You're essentially splitting the deck and recombining the two halves imperfectly multiple times in a row. Like if a riffle was perfect, you would get the cards from both halves equally distributed, but nobody can do it perfectly, so they actually end up properly randomized. After 7 imperfect riffles, the entire deck is unpredictable.

After 4 perfect ABAB riffle shuffles, you would end up with the same order as you started with. If your shuffles are imperfect, your deck becomes more random every time.

[–] [email protected] 11 points 1 week ago

I read ABAB as “Assigned Bitch at Birth” and immediately was like “hey that’s me”

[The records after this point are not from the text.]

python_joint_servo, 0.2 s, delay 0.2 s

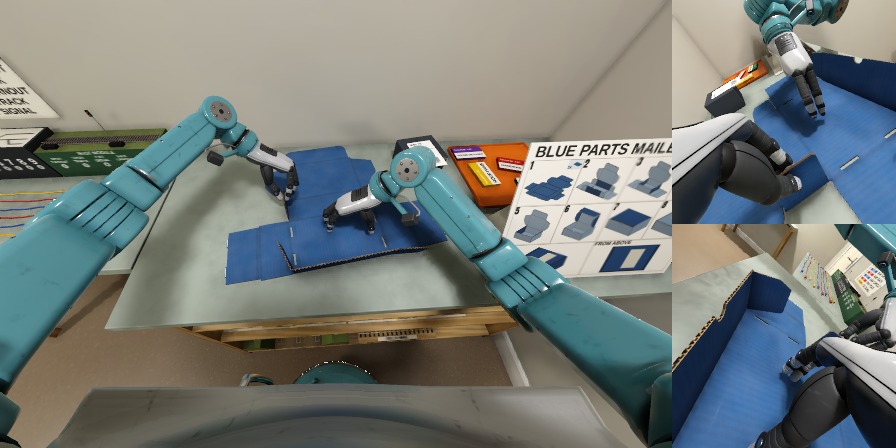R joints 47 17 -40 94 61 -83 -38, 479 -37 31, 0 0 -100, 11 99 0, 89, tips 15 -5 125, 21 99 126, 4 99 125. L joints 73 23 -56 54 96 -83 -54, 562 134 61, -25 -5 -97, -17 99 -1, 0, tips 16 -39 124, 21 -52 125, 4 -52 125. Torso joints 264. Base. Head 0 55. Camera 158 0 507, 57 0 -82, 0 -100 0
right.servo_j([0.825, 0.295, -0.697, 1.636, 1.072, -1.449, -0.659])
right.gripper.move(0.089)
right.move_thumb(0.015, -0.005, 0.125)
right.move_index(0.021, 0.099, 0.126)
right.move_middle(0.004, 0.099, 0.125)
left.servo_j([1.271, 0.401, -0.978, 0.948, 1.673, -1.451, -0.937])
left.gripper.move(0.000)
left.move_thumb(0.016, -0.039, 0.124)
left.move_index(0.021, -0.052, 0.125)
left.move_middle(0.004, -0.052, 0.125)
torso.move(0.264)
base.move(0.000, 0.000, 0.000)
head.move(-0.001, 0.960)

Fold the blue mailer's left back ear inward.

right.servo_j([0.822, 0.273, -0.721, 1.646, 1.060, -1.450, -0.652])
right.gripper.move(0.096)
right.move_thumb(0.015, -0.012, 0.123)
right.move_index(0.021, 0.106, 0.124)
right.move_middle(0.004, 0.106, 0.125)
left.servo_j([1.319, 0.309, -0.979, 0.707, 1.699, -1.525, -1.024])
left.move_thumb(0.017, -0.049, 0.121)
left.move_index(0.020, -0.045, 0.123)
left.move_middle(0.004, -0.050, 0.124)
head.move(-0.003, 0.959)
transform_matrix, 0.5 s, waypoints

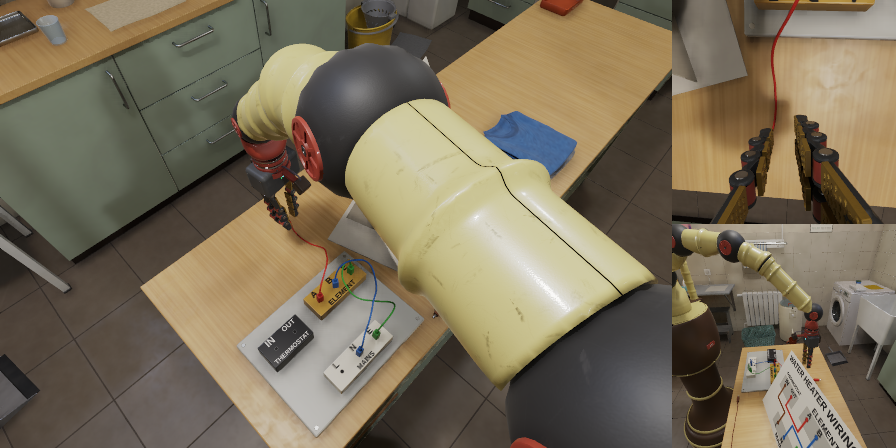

[–] [email protected] 2 points 1 week ago* (last edited 1 week ago)

I don't know much about card tricks, just that many appear to use non-random cuts and those ABAB shuffles to get cards where they need to go. This one 'The Hotel' might even be easy enough for me to learn:

https://youtu.be/P-6gCH1hRGs

[–] [email protected] 2 points 1 week ago

It's the best way, period. Even as inefficient as it may seem, inexpertly done, seven shuffles and you're good.

[–] [email protected] 5 points 1 week ago

Numberphile has a bunch of videos on it, and yes 7 the accepted number because more shuffling doesn't increase the randomness in an effective manner.

https://www.youtube.com/watch?v=AxJubaijQbI

[–] [email protected] 3 points 1 week ago

I never learned how to properly shuffle cards that way. My hands just fail at the basic mechanics. Perhaps coincidentally, I would be mortified if something like that were done to the vast majority of the games in my collection. That ain't no $2 Bicycle deck, mi amigo.

[–] [email protected] 3 points 1 week ago

This is oddly satisfying to know. Thank you.